Social Democrats Co-leader Róisin Shortall has described the second discovery of body parts in North Dublin this week as extremely worrying and said it was an exceptionally barbaric turn of events in what is already an extremely dangerous and violent culture around crime and in particular drug crime, across Ireland. She said that politicians across the political spectrum need to outline their approach to drug crime and it’s societal impacts.

Róisín Shortall said:

“While it obvious that what we are dealing with now are the gravest of crimes of the utmost seriousness which require specific and targeted resources to try to regain control of the situation, it is important to note that the roots of these serious crimes stem from the lack of early intervention and positive garda engagements with residents and community groups across local communities. Community policing is supposed to be a cornerstone of An Garda Síochána’s strategy. It promotes community engagement and develops public trust in the Gardaí, which reduces anti-social behaviour and juvenile crime. It is about taking a preventative, community-first approach to policing. The horrendous discoveries in North Dublin over the past few days, and the apparent age of one of the potential victims, serves to underscore the point about the importance of early intervention and prevention.

“The number of Community Gardái has been slashed in the past decade, with nine out of the past ten years seeing a reduction in the numbers across the Dublin Garda Divisions. This year saw a negligible increase of just three new Community Gardaí.

“Since 2009, the numbers have gone from 510 Community Gardaí in Dublin down to only 298 at the end of November this year. That’s less than 60% of the strength ten years ago.

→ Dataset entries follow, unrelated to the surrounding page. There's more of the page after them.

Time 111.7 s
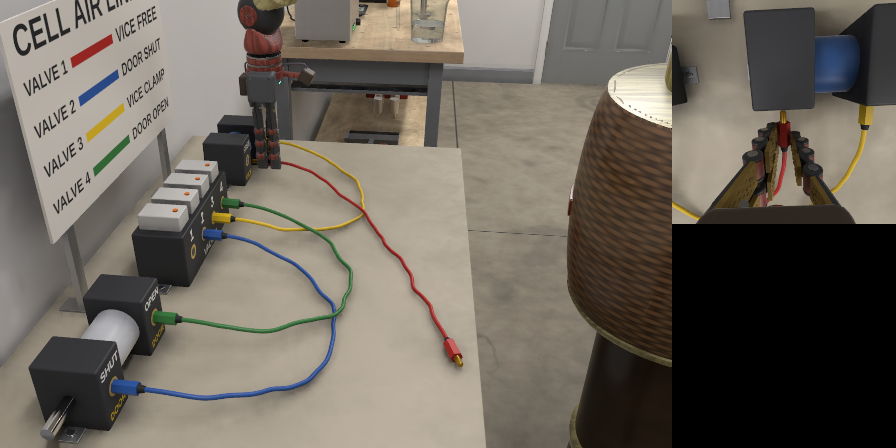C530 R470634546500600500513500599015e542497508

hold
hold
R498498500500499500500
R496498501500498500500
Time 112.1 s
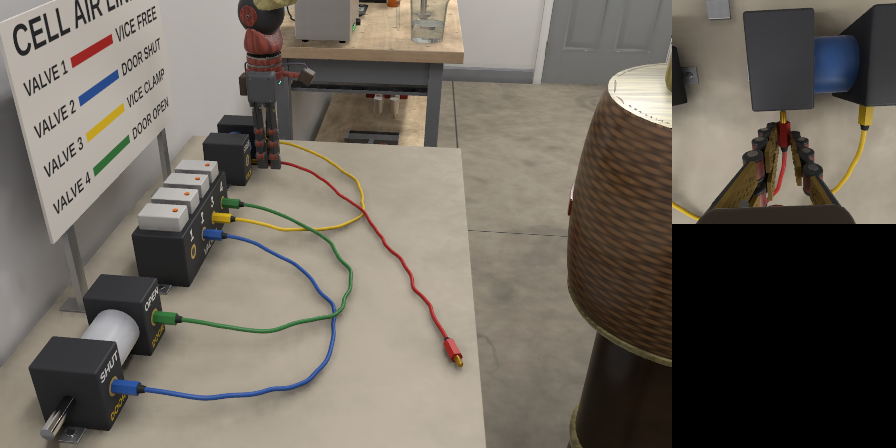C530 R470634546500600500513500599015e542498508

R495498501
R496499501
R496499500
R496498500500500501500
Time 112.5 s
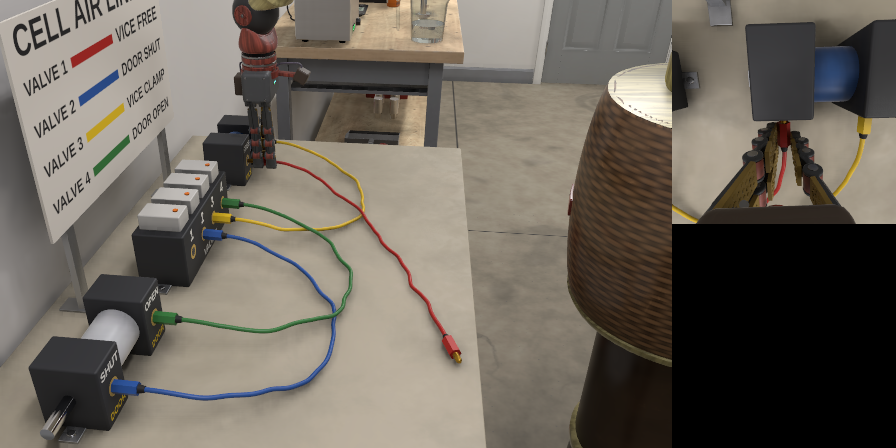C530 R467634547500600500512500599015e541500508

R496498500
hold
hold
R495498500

“It is short-sighted and counter-productive to have slashed the Community Gardaí numbers over the past decade. The Minister for Justice and Equality Charlie Flanagan has stated that an increased focus on this type of policing will improve safety in local communities, and yet we have not seen action to back up his words.

“In fact, the Garda Commissioner told the Justice Committee in September that community policing is central to its new operating model and that the target is for 50-60% of all resources to be devoted to this area. The Minister and the Commissioner need to follow through with real, immediate action because the reality is the number of Community Gardaí in Dublin is only 7.5% of the overall force – far from the target.

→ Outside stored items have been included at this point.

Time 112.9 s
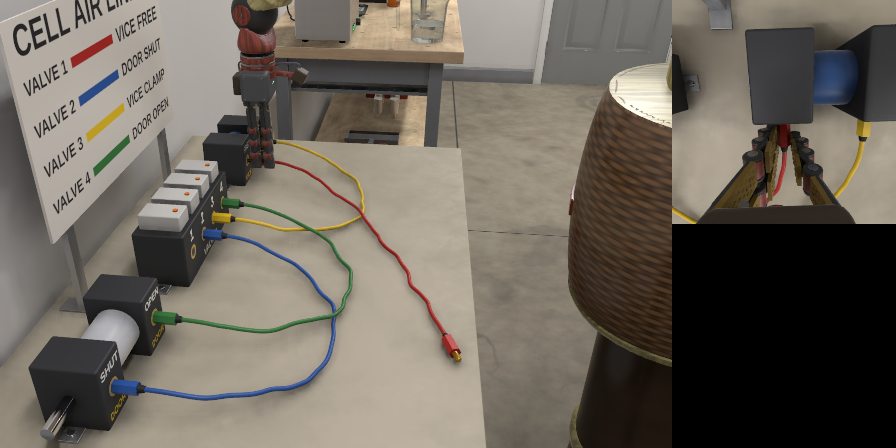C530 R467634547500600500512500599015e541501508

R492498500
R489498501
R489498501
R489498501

“There is an astounding disconnect between what the Minister and Commissioner are saying and the reality that the figures show for the past decade. We desperately need the full restoration of Community Gardaí to 2009 levels and a further increase to the target levels indicated in the new operating model, as well as a better follow through on their commitment to community policing. The narrative that these type of gangland crimes are somehow specific events contained to a particular feud and its associated geographic base is misleading and unhelpful. The impacts of these feuds and the associated violence crosses town and county boundaries. The reality is that the drugs trade and its impacts on society have not been adequately addressed by previous governments and we need to hear from politicians from across the spectrum as to what their party approach would be to tackling this scourge in Irish society which impacts on so many families either directly or indirectly. While these big, tragic, events make the headlines, there is a constant plague in local communities caused by the drugs trade in this country.